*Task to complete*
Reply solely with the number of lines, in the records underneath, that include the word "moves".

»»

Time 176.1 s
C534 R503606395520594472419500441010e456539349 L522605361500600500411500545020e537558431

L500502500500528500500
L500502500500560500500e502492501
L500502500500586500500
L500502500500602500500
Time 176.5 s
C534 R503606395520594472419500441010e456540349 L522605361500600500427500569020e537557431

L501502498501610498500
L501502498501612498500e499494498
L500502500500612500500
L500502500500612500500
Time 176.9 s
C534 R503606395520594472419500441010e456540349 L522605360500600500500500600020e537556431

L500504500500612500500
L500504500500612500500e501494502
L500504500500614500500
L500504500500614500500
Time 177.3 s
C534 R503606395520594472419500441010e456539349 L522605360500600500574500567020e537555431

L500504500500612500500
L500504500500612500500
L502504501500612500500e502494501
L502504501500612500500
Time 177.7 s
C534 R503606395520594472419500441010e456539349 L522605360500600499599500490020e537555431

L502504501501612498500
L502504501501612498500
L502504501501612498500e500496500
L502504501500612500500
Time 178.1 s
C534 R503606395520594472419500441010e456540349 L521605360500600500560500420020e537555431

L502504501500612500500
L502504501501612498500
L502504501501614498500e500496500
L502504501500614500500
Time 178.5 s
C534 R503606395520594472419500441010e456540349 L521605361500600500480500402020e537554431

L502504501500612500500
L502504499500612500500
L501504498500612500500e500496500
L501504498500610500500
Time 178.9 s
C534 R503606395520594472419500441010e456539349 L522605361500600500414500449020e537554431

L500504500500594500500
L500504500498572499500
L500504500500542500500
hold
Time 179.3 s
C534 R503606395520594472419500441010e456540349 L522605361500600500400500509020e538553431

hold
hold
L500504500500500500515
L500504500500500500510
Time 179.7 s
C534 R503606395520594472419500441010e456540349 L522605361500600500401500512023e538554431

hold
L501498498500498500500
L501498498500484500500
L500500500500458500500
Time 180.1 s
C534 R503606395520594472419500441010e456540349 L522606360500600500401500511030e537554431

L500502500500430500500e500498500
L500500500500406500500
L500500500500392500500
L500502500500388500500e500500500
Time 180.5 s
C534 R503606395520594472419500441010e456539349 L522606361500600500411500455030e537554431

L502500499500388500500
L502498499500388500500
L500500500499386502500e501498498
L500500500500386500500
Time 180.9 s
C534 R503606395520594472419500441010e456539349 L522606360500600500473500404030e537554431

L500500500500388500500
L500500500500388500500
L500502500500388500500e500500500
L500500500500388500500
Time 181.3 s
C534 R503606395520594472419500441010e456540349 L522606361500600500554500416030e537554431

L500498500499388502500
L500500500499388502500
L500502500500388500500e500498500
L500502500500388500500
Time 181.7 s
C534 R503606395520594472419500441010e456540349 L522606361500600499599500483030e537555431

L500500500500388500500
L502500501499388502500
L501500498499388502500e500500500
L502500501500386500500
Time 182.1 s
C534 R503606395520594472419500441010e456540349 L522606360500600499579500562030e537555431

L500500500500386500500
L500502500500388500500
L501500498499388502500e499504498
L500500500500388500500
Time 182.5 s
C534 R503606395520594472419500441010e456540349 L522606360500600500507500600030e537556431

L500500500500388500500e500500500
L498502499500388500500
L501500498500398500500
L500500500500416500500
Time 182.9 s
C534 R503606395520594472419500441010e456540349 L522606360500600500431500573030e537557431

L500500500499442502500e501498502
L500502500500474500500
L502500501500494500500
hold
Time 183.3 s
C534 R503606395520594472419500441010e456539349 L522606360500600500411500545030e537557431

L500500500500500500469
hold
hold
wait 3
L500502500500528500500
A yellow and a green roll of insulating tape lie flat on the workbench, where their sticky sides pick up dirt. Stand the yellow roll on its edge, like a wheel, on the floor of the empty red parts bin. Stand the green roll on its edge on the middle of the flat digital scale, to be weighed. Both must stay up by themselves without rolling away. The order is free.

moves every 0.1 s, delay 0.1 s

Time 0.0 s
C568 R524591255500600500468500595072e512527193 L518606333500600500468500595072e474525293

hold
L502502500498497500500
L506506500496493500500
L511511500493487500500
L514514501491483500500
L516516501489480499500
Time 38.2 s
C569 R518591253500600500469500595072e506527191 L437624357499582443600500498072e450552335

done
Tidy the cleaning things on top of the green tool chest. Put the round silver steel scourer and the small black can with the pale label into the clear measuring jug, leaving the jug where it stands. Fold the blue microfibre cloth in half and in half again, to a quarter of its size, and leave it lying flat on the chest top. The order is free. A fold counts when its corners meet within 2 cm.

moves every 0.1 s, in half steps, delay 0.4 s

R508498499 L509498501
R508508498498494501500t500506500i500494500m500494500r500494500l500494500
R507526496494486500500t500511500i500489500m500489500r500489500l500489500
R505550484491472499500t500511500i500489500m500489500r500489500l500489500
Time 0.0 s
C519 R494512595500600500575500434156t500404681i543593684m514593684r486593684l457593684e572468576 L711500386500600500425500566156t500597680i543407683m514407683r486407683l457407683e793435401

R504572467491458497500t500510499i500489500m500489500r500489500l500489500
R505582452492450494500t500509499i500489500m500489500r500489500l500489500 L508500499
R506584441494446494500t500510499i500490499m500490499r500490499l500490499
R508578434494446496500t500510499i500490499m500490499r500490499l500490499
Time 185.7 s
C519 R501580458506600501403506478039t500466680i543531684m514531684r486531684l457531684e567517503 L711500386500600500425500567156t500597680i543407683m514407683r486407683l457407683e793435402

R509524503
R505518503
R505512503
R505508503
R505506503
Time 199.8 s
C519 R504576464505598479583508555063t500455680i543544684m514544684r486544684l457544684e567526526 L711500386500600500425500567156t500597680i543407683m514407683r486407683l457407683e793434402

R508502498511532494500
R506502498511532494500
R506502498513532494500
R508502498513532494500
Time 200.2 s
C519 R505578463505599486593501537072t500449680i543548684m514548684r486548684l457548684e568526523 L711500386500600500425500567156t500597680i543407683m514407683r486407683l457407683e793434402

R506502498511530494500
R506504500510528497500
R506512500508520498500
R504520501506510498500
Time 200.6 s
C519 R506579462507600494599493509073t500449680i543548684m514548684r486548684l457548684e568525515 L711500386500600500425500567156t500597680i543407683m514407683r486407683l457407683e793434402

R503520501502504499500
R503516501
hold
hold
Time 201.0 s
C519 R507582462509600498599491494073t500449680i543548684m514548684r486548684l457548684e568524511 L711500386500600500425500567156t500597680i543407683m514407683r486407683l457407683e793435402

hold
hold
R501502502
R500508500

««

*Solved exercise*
2